As an aside, memory corruption has completely unpredictable effects, which means that just about every example that one encounters seems like "the weirdest case".

1 Like

Make a full compileable sketch with only your suspected code parts.
There is a good chance that you will find your programming error on your own when you focus your search on smaller parts.

1 Like

@ david_2018, thank you for your advice, which gives a very interesting direction to my investigation!

Would you happen to know how to get the memory allocation table of the statically allocated objects?

Not sure how to get the memory allocation table.

With problem like this, I always start by making sure the IDE is set to show all warnings during compile. That can catch obvious things like for loops that write past the end of an array.

Next is to search for any references to an array, to check that the array index is not out of bounds.

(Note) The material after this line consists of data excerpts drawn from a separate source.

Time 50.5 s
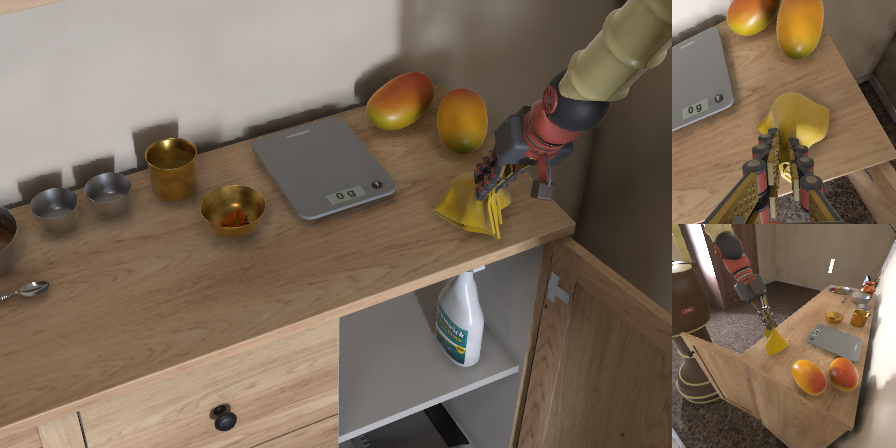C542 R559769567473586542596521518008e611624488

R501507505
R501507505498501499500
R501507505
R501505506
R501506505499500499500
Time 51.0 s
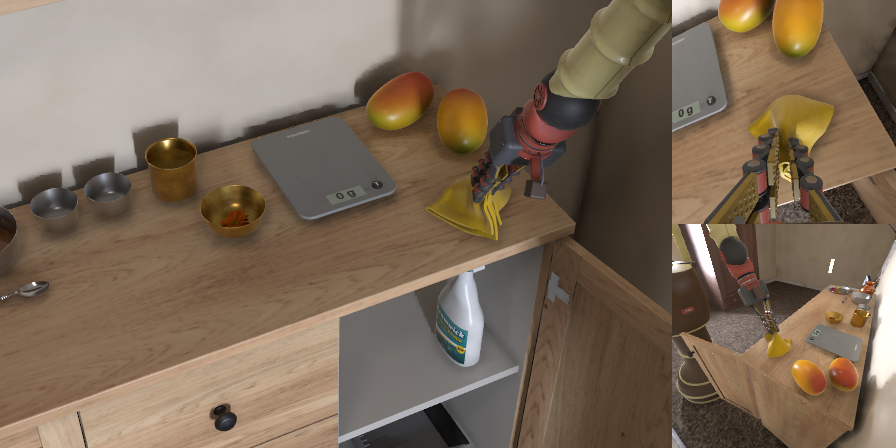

Manipulation of text in a char array (c-string) is also a common source of problems. Using sprintf() with a buffer that is too small, or any function such as strcpy(), strcat(), etc, that might run past the end of the buffer, can cause problems. Be careful to allow space for the terminating null, and for any multi-byte characters when using UTF-8 encoding.

Be vary careful anywhere pointers are used.

1 Like

so it would be good to look at what global variable comes before or after TPMS[TYRECOUNT + 1] and how it's used

2 Likes

@ david_2018, both your comments nailed the problem!

I checked the memory map:
C:\Users\Alex\AppData\Local\Temp\arduino\sketches\<...> avr-objdump -t TPMS_Schrader_328_8.ino.elf
and got, in particular:

008001f6 l     O .bss   00000003 field3
008001f9 l     O .bss   00000091 TPMS

field3 was declared as
char field3[3];
and used in
sprintf(field3, "%3d", temperature);

It appears that I failed to include the space for the string-terminating null, resulting in the overwriting of the LSB of the initial member of structure TPMS.

Thank you very much for your advices which helped me to resolve the problem!

good learning opportunitiy to never use sprintf() again and prefer snprintf() instead

you'll know things failed if you do

if (snprintf(buffer, sizeof buffer, "Format string", ...) >= sizeof buffer) {
  // error - not enough space 
  ...
} else {
  // buffer contains what you expect
}
2 Likes

...or rely on the result being truncated. Which works especially well for things that end up on a display.

1 Like

indeed

This topic was automatically closed 180 days after the last reply. New replies are no longer allowed.